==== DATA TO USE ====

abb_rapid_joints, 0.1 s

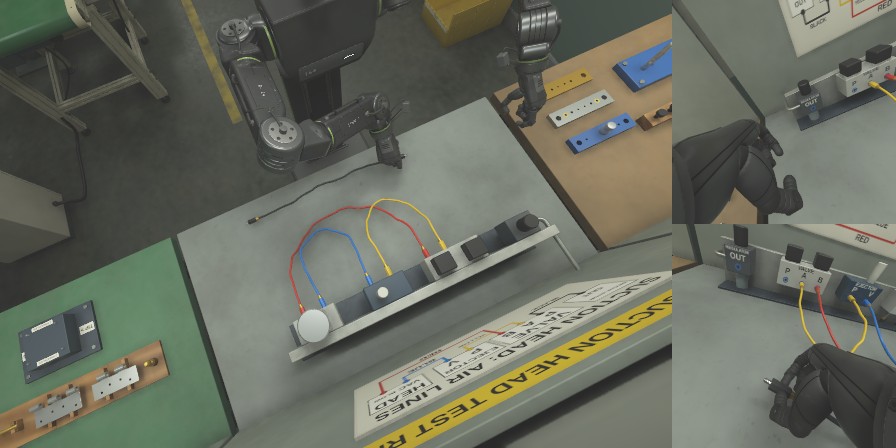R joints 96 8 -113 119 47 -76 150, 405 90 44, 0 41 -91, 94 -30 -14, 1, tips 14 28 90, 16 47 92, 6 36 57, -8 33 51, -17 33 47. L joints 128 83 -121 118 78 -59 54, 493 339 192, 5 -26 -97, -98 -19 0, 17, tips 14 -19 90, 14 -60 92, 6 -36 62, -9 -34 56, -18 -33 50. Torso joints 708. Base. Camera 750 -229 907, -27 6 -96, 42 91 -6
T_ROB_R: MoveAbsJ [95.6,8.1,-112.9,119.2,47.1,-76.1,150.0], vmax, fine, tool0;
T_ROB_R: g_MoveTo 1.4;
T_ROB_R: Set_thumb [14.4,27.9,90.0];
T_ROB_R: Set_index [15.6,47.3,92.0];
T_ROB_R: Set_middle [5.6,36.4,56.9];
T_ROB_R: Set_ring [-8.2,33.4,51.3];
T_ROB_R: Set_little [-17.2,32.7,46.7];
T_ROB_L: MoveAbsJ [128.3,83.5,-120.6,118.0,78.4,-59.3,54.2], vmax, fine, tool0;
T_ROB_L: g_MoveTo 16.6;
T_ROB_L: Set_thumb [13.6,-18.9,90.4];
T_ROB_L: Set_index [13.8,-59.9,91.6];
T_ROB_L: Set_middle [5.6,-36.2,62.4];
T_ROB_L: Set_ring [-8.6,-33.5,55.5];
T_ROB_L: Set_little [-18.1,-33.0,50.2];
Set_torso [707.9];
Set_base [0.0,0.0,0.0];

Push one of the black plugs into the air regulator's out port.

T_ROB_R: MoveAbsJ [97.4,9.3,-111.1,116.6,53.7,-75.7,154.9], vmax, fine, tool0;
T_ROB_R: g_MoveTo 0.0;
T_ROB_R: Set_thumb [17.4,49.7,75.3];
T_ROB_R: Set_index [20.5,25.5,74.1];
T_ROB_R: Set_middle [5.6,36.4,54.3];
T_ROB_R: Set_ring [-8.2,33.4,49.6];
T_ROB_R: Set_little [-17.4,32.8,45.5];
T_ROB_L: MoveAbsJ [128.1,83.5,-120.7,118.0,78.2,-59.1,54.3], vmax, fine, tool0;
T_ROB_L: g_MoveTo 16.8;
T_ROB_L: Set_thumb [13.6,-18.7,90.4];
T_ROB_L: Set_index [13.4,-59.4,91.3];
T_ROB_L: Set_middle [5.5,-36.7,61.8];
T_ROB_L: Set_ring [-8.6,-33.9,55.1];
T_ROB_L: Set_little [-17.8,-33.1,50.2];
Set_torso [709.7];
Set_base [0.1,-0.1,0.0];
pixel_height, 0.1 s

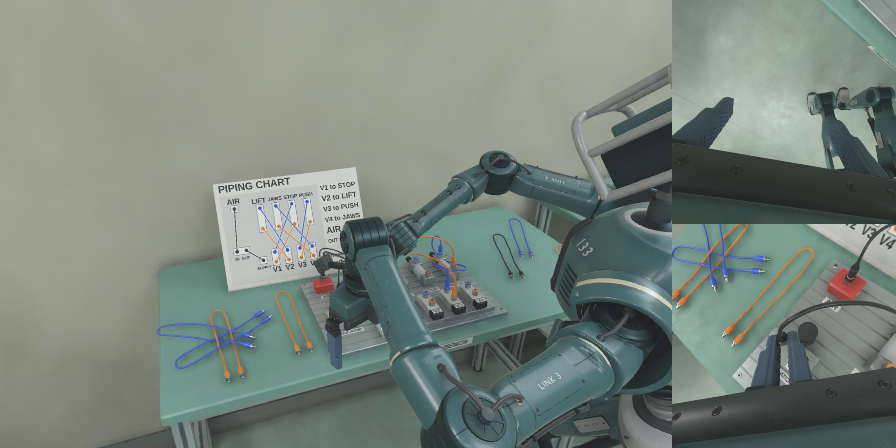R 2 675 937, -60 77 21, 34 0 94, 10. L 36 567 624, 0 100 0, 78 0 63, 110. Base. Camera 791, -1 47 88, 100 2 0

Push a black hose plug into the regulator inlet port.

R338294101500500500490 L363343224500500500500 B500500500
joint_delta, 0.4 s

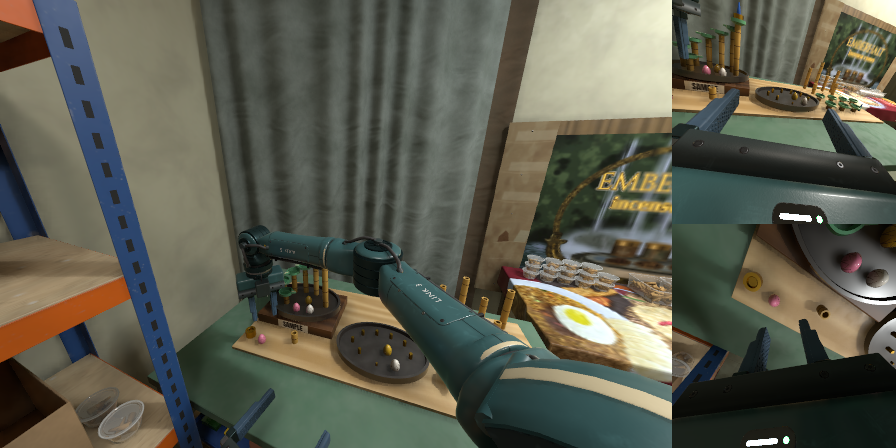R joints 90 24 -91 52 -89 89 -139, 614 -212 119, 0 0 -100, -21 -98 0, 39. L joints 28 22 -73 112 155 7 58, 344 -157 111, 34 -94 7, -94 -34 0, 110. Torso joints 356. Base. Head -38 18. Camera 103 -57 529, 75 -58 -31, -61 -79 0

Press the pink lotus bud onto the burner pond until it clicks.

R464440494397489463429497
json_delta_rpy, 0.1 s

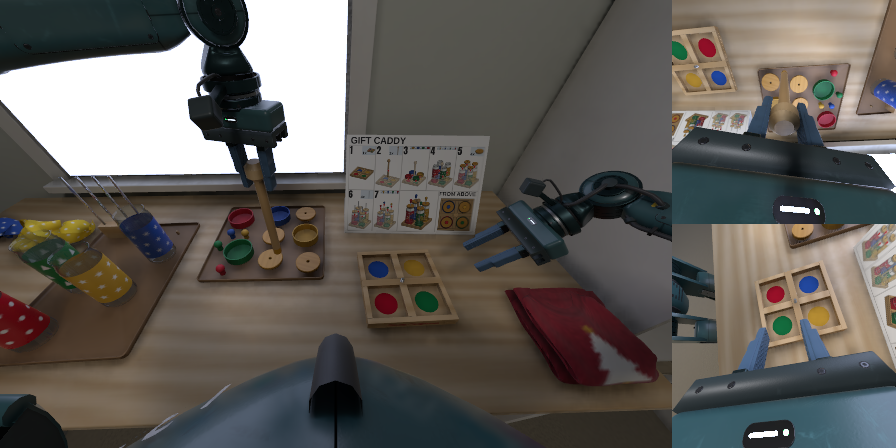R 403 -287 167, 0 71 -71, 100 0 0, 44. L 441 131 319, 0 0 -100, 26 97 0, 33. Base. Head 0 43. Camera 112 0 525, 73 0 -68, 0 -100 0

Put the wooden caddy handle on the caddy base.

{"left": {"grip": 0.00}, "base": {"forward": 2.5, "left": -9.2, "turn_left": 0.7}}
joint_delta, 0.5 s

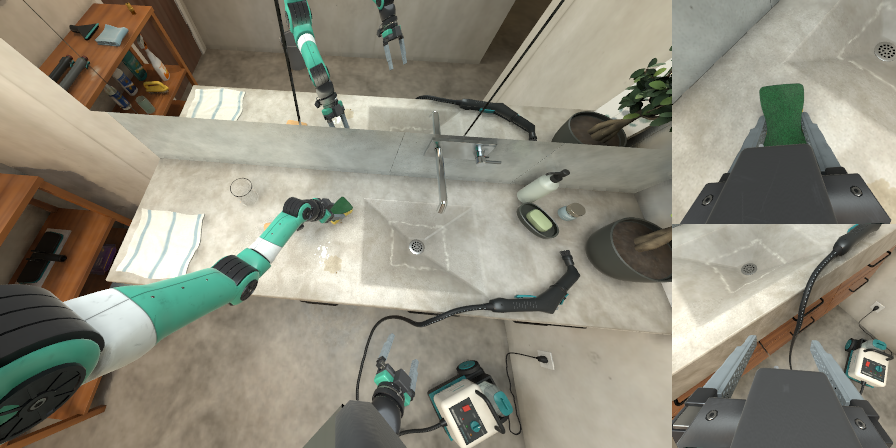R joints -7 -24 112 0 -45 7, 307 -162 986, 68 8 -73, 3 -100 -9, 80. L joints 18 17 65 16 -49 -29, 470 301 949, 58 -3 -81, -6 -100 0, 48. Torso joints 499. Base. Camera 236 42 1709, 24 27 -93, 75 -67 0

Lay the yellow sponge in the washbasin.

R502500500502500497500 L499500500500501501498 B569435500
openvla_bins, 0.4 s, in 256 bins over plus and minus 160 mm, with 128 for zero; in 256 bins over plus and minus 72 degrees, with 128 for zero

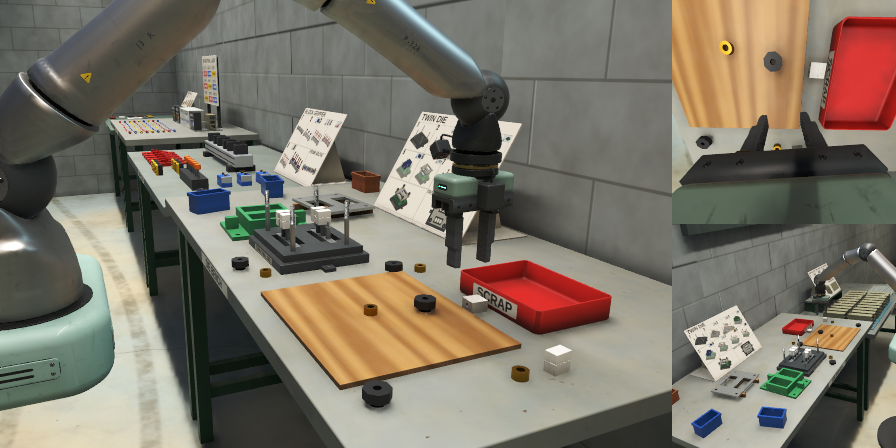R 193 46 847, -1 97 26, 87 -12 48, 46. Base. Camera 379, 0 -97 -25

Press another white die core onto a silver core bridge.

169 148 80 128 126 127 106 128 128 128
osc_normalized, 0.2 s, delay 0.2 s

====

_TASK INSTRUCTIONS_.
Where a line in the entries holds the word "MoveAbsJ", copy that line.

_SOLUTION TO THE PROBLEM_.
T_ROB_R: MoveAbsJ [95.6,8.1,-112.9,119.2,47.1,-76.1,150.0], vmax, fine, tool0;
T_ROB_L: MoveAbsJ [128.3,83.5,-120.6,118.0,78.4,-59.3,54.2], vmax, fine, tool0;
T_ROB_R: MoveAbsJ [97.4,9.3,-111.1,116.6,53.7,-75.7,154.9], vmax, fine, tool0;
T_ROB_L: MoveAbsJ [128.1,83.5,-120.7,118.0,78.2,-59.1,54.3], vmax, fine, tool0;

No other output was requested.